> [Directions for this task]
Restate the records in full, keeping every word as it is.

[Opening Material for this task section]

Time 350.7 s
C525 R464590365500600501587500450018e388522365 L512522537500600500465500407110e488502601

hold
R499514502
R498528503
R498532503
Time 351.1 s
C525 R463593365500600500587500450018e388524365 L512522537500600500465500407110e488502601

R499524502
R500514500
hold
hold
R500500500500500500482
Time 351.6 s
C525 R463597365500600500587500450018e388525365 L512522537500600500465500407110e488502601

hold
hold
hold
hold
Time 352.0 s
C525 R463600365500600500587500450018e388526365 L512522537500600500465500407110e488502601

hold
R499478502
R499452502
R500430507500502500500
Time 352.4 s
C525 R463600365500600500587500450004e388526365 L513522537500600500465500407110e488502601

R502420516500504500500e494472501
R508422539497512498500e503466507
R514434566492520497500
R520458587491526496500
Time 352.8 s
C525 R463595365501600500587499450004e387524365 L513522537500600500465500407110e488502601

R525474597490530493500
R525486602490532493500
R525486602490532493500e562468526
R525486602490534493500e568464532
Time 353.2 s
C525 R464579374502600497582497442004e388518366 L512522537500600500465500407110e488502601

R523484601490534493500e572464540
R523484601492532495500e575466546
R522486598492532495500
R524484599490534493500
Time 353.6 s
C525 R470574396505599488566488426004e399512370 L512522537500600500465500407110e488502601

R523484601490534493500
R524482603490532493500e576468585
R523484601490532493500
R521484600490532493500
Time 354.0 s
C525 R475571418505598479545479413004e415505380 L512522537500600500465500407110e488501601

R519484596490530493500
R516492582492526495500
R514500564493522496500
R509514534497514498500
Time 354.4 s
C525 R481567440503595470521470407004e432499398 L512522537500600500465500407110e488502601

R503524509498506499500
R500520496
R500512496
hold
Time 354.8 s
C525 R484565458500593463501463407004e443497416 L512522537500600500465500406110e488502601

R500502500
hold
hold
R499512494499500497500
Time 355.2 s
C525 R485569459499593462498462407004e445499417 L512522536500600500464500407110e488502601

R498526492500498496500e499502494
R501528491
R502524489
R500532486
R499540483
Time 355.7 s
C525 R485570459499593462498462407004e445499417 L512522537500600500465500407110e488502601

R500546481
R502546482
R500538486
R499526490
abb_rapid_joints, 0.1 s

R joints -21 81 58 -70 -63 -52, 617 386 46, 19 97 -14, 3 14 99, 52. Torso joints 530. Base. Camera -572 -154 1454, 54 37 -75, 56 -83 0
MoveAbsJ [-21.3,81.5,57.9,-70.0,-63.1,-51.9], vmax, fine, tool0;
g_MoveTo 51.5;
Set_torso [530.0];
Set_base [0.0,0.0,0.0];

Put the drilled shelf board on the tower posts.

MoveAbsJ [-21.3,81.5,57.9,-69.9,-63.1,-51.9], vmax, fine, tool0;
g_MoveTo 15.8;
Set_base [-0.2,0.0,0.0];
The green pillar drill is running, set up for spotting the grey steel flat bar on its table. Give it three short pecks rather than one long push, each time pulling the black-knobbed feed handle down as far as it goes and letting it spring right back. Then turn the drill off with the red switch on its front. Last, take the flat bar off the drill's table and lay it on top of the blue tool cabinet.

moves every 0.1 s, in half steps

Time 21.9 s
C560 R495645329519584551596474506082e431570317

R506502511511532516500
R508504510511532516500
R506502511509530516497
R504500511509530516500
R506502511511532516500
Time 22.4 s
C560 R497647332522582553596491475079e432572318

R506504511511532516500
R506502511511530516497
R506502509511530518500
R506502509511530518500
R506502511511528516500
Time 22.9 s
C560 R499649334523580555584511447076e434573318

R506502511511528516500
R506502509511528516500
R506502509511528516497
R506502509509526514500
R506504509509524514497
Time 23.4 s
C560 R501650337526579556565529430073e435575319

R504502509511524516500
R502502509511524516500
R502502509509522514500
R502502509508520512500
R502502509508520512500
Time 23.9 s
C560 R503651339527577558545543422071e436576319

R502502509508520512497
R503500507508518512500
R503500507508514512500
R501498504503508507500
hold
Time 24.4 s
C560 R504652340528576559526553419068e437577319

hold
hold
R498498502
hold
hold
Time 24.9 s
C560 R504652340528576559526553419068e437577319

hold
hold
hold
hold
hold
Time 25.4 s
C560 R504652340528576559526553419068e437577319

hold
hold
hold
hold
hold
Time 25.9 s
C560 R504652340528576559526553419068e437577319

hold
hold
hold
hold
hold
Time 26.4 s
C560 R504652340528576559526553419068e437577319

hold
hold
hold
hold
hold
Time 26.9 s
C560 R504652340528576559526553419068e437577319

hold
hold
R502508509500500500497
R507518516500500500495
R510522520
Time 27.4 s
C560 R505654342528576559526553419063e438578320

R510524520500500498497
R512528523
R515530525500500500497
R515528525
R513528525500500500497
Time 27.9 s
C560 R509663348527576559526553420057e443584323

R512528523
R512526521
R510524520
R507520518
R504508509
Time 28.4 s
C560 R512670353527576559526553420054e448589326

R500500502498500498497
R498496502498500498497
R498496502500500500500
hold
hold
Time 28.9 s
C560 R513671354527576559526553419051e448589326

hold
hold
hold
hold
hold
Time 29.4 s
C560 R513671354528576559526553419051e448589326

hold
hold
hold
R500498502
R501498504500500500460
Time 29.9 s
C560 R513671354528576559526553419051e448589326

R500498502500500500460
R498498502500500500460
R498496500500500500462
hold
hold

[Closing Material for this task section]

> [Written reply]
Time 350.7 s
C525 R464590365500600501587500450018e388522365 L512522537500600500465500407110e488502601

hold
R499514502
R498528503
R498532503
Time 351.1 s
C525 R463593365500600500587500450018e388524365 L512522537500600500465500407110e488502601

R499524502
R500514500
hold
hold
R500500500500500500482
Time 351.6 s
C525 R463597365500600500587500450018e388525365 L512522537500600500465500407110e488502601

hold
hold
hold
hold
Time 352.0 s
C525 R463600365500600500587500450018e388526365 L512522537500600500465500407110e488502601

hold
R499478502
R499452502
R500430507500502500500
Time 352.4 s
C525 R463600365500600500587500450004e388526365 L513522537500600500465500407110e488502601

R502420516500504500500e494472501
R508422539497512498500e503466507
R514434566492520497500
R520458587491526496500
Time 352.8 s
C525 R463595365501600500587499450004e387524365 L513522537500600500465500407110e488502601

R525474597490530493500
R525486602490532493500
R525486602490532493500e562468526
R525486602490534493500e568464532
Time 353.2 s
C525 R464579374502600497582497442004e388518366 L512522537500600500465500407110e488502601

R523484601490534493500e572464540
R523484601492532495500e575466546
R522486598492532495500
R524484599490534493500
Time 353.6 s
C525 R470574396505599488566488426004e399512370 L512522537500600500465500407110e488502601

R523484601490534493500
R524482603490532493500e576468585
R523484601490532493500
R521484600490532493500
Time 354.0 s
C525 R475571418505598479545479413004e415505380 L512522537500600500465500407110e488501601

R519484596490530493500
R516492582492526495500
R514500564493522496500
R509514534497514498500
Time 354.4 s
C525 R481567440503595470521470407004e432499398 L512522537500600500465500407110e488502601

R503524509498506499500
R500520496
R500512496
hold
Time 354.8 s
C525 R484565458500593463501463407004e443497416 L512522537500600500465500406110e488502601

R500502500
hold
hold
R499512494499500497500
Time 355.2 s
C525 R485569459499593462498462407004e445499417 L512522536500600500464500407110e488502601

R498526492500498496500e499502494
R501528491
R502524489
R500532486
R499540483
Time 355.7 s
C525 R485570459499593462498462407004e445499417 L512522537500600500465500407110e488502601

R500546481
R502546482
R500538486
R499526490
abb_rapid_joints, 0.1 s

R joints -21 81 58 -70 -63 -52, 617 386 46, 19 97 -14, 3 14 99, 52. Torso joints 530. Base. Camera -572 -154 1454, 54 37 -75, 56 -83 0
MoveAbsJ [-21.3,81.5,57.9,-70.0,-63.1,-51.9], vmax, fine, tool0;
g_MoveTo 51.5;
Set_torso [530.0];
Set_base [0.0,0.0,0.0];

Put the drilled shelf board on the tower posts.

MoveAbsJ [-21.3,81.5,57.9,-69.9,-63.1,-51.9], vmax, fine, tool0;
g_MoveTo 15.8;
Set_base [-0.2,0.0,0.0];
The green pillar drill is running, set up for spotting the grey steel flat bar on its table. Give it three short pecks rather than one long push, each time pulling the black-knobbed feed handle down as far as it goes and letting it spring right back. Then turn the drill off with the red switch on its front. Last, take the flat bar off the drill's table and lay it on top of the blue tool cabinet.

moves every 0.1 s, in half steps

Time 21.9 s
C560 R495645329519584551596474506082e431570317

R506502511511532516500
R508504510511532516500
R506502511509530516497
R504500511509530516500
R506502511511532516500
Time 22.4 s
C560 R497647332522582553596491475079e432572318

R506504511511532516500
R506502511511530516497
R506502509511530518500
R506502509511530518500
R506502511511528516500
Time 22.9 s
C560 R499649334523580555584511447076e434573318

R506502511511528516500
R506502509511528516500
R506502509511528516497
R506502509509526514500
R506504509509524514497
Time 23.4 s
C560 R501650337526579556565529430073e435575319

R504502509511524516500
R502502509511524516500
R502502509509522514500
R502502509508520512500
R502502509508520512500
Time 23.9 s
C560 R503651339527577558545543422071e436576319

R502502509508520512497
R503500507508518512500
R503500507508514512500
R501498504503508507500
hold
Time 24.4 s
C560 R504652340528576559526553419068e437577319

hold
hold
R498498502
hold
hold
Time 24.9 s
C560 R504652340528576559526553419068e437577319

hold
hold
hold
hold
hold
Time 25.4 s
C560 R504652340528576559526553419068e437577319

hold
hold
hold
hold
hold
Time 25.9 s
C560 R504652340528576559526553419068e437577319

hold
hold
hold
hold
hold
Time 26.4 s
C560 R504652340528576559526553419068e437577319

hold
hold
hold
hold
hold
Time 26.9 s
C560 R504652340528576559526553419068e437577319

hold
hold
R502508509500500500497
R507518516500500500495
R510522520
Time 27.4 s
C560 R505654342528576559526553419063e438578320

R510524520500500498497
R512528523
R515530525500500500497
R515528525
R513528525500500500497
Time 27.9 s
C560 R509663348527576559526553420057e443584323

R512528523
R512526521
R510524520
R507520518
R504508509
Time 28.4 s
C560 R512670353527576559526553420054e448589326

R500500502498500498497
R498496502498500498497
R498496502500500500500
hold
hold
Time 28.9 s
C560 R513671354527576559526553419051e448589326

hold
hold
hold
hold
hold
Time 29.4 s
C560 R513671354528576559526553419051e448589326

hold
hold
hold
R500498502
R501498504500500500460
Time 29.9 s
C560 R513671354528576559526553419051e448589326

R500498502500500500460
R498498502500500500460
R498496500500500500462
hold
hold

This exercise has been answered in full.